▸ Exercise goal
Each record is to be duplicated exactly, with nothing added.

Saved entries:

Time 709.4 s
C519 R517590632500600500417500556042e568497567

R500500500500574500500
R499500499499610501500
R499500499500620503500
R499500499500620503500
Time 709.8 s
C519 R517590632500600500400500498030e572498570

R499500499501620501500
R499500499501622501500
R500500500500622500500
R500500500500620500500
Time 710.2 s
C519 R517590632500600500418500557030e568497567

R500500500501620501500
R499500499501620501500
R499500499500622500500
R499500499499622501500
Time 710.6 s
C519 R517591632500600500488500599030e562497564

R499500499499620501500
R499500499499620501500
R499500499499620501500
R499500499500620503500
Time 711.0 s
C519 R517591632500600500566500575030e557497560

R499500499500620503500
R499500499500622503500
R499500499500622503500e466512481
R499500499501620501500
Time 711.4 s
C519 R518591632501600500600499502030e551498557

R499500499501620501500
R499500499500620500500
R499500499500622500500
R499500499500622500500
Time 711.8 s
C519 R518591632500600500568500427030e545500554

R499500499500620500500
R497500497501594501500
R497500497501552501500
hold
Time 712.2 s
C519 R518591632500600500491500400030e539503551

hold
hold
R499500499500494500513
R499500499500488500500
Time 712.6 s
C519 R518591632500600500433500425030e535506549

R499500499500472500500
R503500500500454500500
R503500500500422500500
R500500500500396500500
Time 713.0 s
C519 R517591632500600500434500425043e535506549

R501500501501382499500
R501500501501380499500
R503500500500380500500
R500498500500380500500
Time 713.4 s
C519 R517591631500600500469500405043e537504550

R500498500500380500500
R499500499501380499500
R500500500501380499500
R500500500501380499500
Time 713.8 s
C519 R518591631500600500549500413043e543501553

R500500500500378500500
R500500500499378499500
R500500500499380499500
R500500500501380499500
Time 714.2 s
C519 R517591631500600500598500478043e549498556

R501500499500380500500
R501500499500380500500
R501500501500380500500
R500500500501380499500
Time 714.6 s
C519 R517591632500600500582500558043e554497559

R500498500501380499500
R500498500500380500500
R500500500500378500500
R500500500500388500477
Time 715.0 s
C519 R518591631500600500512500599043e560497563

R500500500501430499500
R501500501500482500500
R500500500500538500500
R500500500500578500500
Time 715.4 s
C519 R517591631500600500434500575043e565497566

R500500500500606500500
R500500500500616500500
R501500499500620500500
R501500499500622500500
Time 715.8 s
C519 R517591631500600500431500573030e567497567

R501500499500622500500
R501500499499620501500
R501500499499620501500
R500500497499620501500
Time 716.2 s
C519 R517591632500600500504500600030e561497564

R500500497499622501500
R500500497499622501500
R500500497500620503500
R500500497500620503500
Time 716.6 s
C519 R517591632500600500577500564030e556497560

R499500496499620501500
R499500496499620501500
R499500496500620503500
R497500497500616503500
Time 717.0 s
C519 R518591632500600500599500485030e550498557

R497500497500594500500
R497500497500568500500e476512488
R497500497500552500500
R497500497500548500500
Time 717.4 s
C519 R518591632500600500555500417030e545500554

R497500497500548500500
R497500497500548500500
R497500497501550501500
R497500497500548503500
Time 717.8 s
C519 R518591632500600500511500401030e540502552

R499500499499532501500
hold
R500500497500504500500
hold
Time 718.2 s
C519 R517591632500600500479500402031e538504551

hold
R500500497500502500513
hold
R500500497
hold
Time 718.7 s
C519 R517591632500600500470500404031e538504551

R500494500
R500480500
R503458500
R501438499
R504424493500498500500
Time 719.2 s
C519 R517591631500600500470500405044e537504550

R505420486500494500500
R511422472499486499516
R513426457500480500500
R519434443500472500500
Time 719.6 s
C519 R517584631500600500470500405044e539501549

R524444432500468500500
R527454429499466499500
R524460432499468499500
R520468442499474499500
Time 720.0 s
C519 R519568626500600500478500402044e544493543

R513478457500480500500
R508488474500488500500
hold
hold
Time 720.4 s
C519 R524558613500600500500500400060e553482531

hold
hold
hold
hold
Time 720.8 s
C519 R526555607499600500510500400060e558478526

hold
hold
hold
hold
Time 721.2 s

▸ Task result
Time 709.4 s
C519 R517590632500600500417500556042e568497567

R500500500500574500500
R499500499499610501500
R499500499500620503500
R499500499500620503500
Time 709.8 s
C519 R517590632500600500400500498030e572498570

R499500499501620501500
R499500499501622501500
R500500500500622500500
R500500500500620500500
Time 710.2 s
C519 R517590632500600500418500557030e568497567

R500500500501620501500
R499500499501620501500
R499500499500622500500
R499500499499622501500
Time 710.6 s
C519 R517591632500600500488500599030e562497564

R499500499499620501500
R499500499499620501500
R499500499499620501500
R499500499500620503500
Time 711.0 s
C519 R517591632500600500566500575030e557497560

R499500499500620503500
R499500499500622503500
R499500499500622503500e466512481
R499500499501620501500
Time 711.4 s
C519 R518591632501600500600499502030e551498557

R499500499501620501500
R499500499500620500500
R499500499500622500500
R499500499500622500500
Time 711.8 s
C519 R518591632500600500568500427030e545500554

R499500499500620500500
R497500497501594501500
R497500497501552501500
hold
Time 712.2 s
C519 R518591632500600500491500400030e539503551

hold
hold
R499500499500494500513
R499500499500488500500
Time 712.6 s
C519 R518591632500600500433500425030e535506549

R499500499500472500500
R503500500500454500500
R503500500500422500500
R500500500500396500500
Time 713.0 s
C519 R517591632500600500434500425043e535506549

R501500501501382499500
R501500501501380499500
R503500500500380500500
R500498500500380500500
Time 713.4 s
C519 R517591631500600500469500405043e537504550

R500498500500380500500
R499500499501380499500
R500500500501380499500
R500500500501380499500
Time 713.8 s
C519 R518591631500600500549500413043e543501553

R500500500500378500500
R500500500499378499500
R500500500499380499500
R500500500501380499500
Time 714.2 s
C519 R517591631500600500598500478043e549498556

R501500499500380500500
R501500499500380500500
R501500501500380500500
R500500500501380499500
Time 714.6 s
C519 R517591632500600500582500558043e554497559

R500498500501380499500
R500498500500380500500
R500500500500378500500
R500500500500388500477
Time 715.0 s
C519 R518591631500600500512500599043e560497563

R500500500501430499500
R501500501500482500500
R500500500500538500500
R500500500500578500500
Time 715.4 s
C519 R517591631500600500434500575043e565497566

R500500500500606500500
R500500500500616500500
R501500499500620500500
R501500499500622500500
Time 715.8 s
C519 R517591631500600500431500573030e567497567

R501500499500622500500
R501500499499620501500
R501500499499620501500
R500500497499620501500
Time 716.2 s
C519 R517591632500600500504500600030e561497564

R500500497499622501500
R500500497499622501500
R500500497500620503500
R500500497500620503500
Time 716.6 s
C519 R517591632500600500577500564030e556497560

R499500496499620501500
R499500496499620501500
R499500496500620503500
R497500497500616503500
Time 717.0 s
C519 R518591632500600500599500485030e550498557

R497500497500594500500
R497500497500568500500e476512488
R497500497500552500500
R497500497500548500500
Time 717.4 s
C519 R518591632500600500555500417030e545500554

R497500497500548500500
R497500497500548500500
R497500497501550501500
R497500497500548503500
Time 717.8 s
C519 R518591632500600500511500401030e540502552

R499500499499532501500
hold
R500500497500504500500
hold
Time 718.2 s
C519 R517591632500600500479500402031e538504551

hold
R500500497500502500513
hold
R500500497
hold
Time 718.7 s
C519 R517591632500600500470500404031e538504551

R500494500
R500480500
R503458500
R501438499
R504424493500498500500
Time 719.2 s
C519 R517591631500600500470500405044e537504550

R505420486500494500500
R511422472499486499516
R513426457500480500500
R519434443500472500500
Time 719.6 s
C519 R517584631500600500470500405044e539501549

R524444432500468500500
R527454429499466499500
R524460432499468499500
R520468442499474499500
Time 720.0 s
C519 R519568626500600500478500402044e544493543

R513478457500480500500
R508488474500488500500
hold
hold
Time 720.4 s
C519 R524558613500600500500500400060e553482531

hold
hold
hold
hold
Time 720.8 s
C519 R526555607499600500510500400060e558478526

hold
hold
hold
hold
Time 721.2 s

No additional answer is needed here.